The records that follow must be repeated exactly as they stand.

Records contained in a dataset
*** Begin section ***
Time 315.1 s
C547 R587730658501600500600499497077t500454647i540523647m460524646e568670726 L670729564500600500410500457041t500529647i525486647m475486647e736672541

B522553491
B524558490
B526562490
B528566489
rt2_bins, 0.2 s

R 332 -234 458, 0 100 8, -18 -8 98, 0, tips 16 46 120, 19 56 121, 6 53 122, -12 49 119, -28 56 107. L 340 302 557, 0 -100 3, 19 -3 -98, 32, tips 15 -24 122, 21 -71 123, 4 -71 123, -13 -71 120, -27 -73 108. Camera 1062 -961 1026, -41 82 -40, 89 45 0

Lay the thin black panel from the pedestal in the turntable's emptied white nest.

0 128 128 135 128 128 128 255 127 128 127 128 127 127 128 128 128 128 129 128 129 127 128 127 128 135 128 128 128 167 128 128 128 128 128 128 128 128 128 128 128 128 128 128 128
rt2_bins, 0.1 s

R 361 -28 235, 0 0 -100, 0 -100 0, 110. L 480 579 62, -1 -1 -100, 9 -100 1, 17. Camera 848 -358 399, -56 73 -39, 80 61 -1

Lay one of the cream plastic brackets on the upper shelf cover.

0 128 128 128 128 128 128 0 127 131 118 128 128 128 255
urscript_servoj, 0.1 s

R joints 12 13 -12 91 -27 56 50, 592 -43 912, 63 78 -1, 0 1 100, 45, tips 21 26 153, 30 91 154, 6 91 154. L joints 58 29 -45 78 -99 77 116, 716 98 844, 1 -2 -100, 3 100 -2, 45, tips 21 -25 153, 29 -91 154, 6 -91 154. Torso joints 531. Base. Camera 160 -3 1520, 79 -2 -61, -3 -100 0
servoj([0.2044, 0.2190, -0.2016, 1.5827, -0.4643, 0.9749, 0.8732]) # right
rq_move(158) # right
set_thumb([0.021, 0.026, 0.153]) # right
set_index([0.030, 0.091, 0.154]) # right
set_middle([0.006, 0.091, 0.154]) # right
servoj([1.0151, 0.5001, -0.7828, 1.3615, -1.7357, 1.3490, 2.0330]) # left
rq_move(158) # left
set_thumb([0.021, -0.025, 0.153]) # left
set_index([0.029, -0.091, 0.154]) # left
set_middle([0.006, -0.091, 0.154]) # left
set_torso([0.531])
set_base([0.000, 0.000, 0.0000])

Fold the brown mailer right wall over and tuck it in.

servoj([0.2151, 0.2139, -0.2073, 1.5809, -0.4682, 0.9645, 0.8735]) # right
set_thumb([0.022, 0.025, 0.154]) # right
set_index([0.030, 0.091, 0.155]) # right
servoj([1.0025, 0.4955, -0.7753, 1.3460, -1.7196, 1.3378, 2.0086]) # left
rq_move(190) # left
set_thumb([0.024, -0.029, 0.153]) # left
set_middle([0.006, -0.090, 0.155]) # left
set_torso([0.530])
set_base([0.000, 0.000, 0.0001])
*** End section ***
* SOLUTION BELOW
Time 315.1 s
C547 R587730658501600500600499497077t500454647i540523647m460524646e568670726 L670729564500600500410500457041t500529647i525486647m475486647e736672541

B522553491
B524558490
B526562490
B528566489
rt2_bins, 0.2 s

R 332 -234 458, 0 100 8, -18 -8 98, 0, tips 16 46 120, 19 56 121, 6 53 122, -12 49 119, -28 56 107. L 340 302 557, 0 -100 3, 19 -3 -98, 32, tips 15 -24 122, 21 -71 123, 4 -71 123, -13 -71 120, -27 -73 108. Camera 1062 -961 1026, -41 82 -40, 89 45 0

Lay the thin black panel from the pedestal in the turntable's emptied white nest.

0 128 128 135 128 128 128 255 127 128 127 128 127 127 128 128 128 128 129 128 129 127 128 127 128 135 128 128 128 167 128 128 128 128 128 128 128 128 128 128 128 128 128 128 128
rt2_bins, 0.1 s

R 361 -28 235, 0 0 -100, 0 -100 0, 110. L 480 579 62, -1 -1 -100, 9 -100 1, 17. Camera 848 -358 399, -56 73 -39, 80 61 -1

Lay one of the cream plastic brackets on the upper shelf cover.

0 128 128 128 128 128 128 0 127 131 118 128 128 128 255
urscript_servoj, 0.1 s

R joints 12 13 -12 91 -27 56 50, 592 -43 912, 63 78 -1, 0 1 100, 45, tips 21 26 153, 30 91 154, 6 91 154. L joints 58 29 -45 78 -99 77 116, 716 98 844, 1 -2 -100, 3 100 -2, 45, tips 21 -25 153, 29 -91 154, 6 -91 154. Torso joints 531. Base. Camera 160 -3 1520, 79 -2 -61, -3 -100 0
servoj([0.2044, 0.2190, -0.2016, 1.5827, -0.4643, 0.9749, 0.8732]) # right
rq_move(158) # right
set_thumb([0.021, 0.026, 0.153]) # right
set_index([0.030, 0.091, 0.154]) # right
set_middle([0.006, 0.091, 0.154]) # right
servoj([1.0151, 0.5001, -0.7828, 1.3615, -1.7357, 1.3490, 2.0330]) # left
rq_move(158) # left
set_thumb([0.021, -0.025, 0.153]) # left
set_index([0.029, -0.091, 0.154]) # left
set_middle([0.006, -0.091, 0.154]) # left
set_torso([0.531])
set_base([0.000, 0.000, 0.0000])

Fold the brown mailer right wall over and tuck it in.

servoj([0.2151, 0.2139, -0.2073, 1.5809, -0.4682, 0.9645, 0.8735]) # right
set_thumb([0.022, 0.025, 0.154]) # right
set_index([0.030, 0.091, 0.155]) # right
servoj([1.0025, 0.4955, -0.7753, 1.3460, -1.7196, 1.3378, 2.0086]) # left
rq_move(190) # left
set_thumb([0.024, -0.029, 0.153]) # left
set_middle([0.006, -0.090, 0.155]) # left
set_torso([0.530])
set_base([0.000, 0.000, 0.0001])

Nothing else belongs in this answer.